Date of Award
2020
Document Type
Open Access Master's Thesis
Degree Name
Master of Science in Mechanical Engineering (MS)
Administrative Home Department
Department of Mechanical Engineering-Engineering Mechanics
Advisor 1
Gordon Parker
Committee Member 1
Guy Meadows
Committee Member 2
Andrew Barnard
Abstract
Instrumented moorings are often used to measure characteristics, such as temperature and current, over the water column. However, the moorings deflect from the effects of currents and waves, which could lead to innacurate measurements. In this work, a computationally efficient method to compensate for mooring sensor position errors is developed. The two-step process first uses a hydrodynamic model of the buoy and mooring line system to create estimated mooring line deflections in a steady current. A neural network model is trained to approximate the hydrodynamic model’s mooring line displacement given the spatial location of the buoy and current profile measurements. The method is illustrated using the Mackinac Straits West buoy that is part of the Upper Great Lakes Observing System (UGLOS). Its mooring line is instrumented with 10 thermistors, attached to the mooring line at varying intervals. Since the approach naturally provides interpolation, it allows researchers, with access to publicly available UGLOS data, to request temperatures at any depth.
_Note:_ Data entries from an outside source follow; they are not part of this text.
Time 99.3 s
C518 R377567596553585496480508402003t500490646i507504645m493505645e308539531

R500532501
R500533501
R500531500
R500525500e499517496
While the vertical deflection compensation method is illustrated here is for a particular mooring system, the process involved is applicable to a wide class of instrumented mooring systems. It was found that access to the current data of a mooring line increases the accuracy of the Neural Network, but knowing the position of the buoy in relation to the anchor can still give adequate results.
Recommended Citation
Price, Tom, "A Neural Network Approach to Estimate Buoy Mooring Line Sensor Deflection", Open Access Master's Thesis, Michigan Technological University, 2020.